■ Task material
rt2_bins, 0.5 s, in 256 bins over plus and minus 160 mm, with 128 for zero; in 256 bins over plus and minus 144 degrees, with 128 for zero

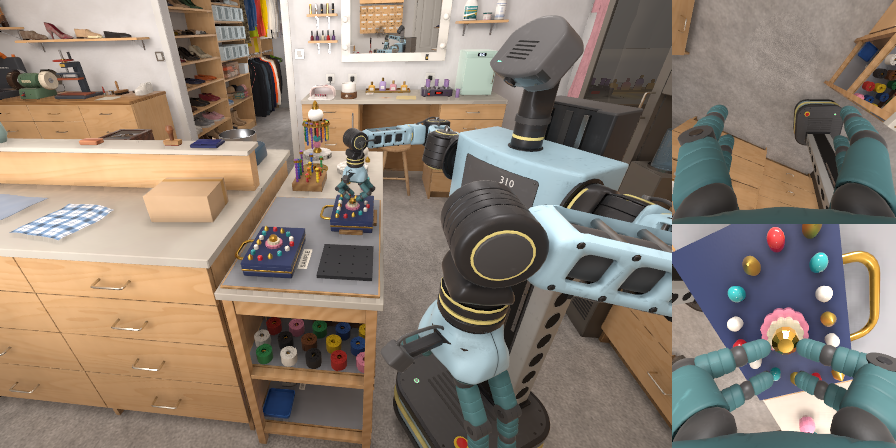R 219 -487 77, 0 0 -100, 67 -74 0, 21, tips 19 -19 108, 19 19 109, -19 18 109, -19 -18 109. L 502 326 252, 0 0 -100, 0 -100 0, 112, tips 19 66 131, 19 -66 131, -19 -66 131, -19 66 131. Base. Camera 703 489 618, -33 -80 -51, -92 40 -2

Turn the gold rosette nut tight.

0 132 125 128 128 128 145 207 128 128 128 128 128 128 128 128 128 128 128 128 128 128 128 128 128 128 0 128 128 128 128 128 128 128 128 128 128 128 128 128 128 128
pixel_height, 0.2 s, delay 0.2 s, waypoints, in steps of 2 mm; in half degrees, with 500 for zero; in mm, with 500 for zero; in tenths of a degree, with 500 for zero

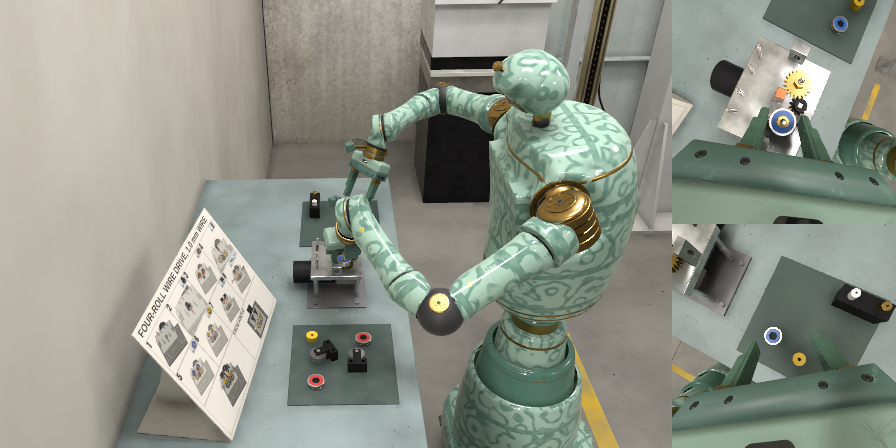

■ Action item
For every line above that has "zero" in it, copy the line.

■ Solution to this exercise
rt2_bins, 0.5 s, in 256 bins over plus and minus 160 mm, with 128 for zero; in 256 bins over plus and minus 144 degrees, with 128 for zero
pixel_height, 0.2 s, delay 0.2 s, waypoints, in steps of 2 mm; in half degrees, with 500 for zero; in mm, with 500 for zero; in tenths of a degree, with 500 for zero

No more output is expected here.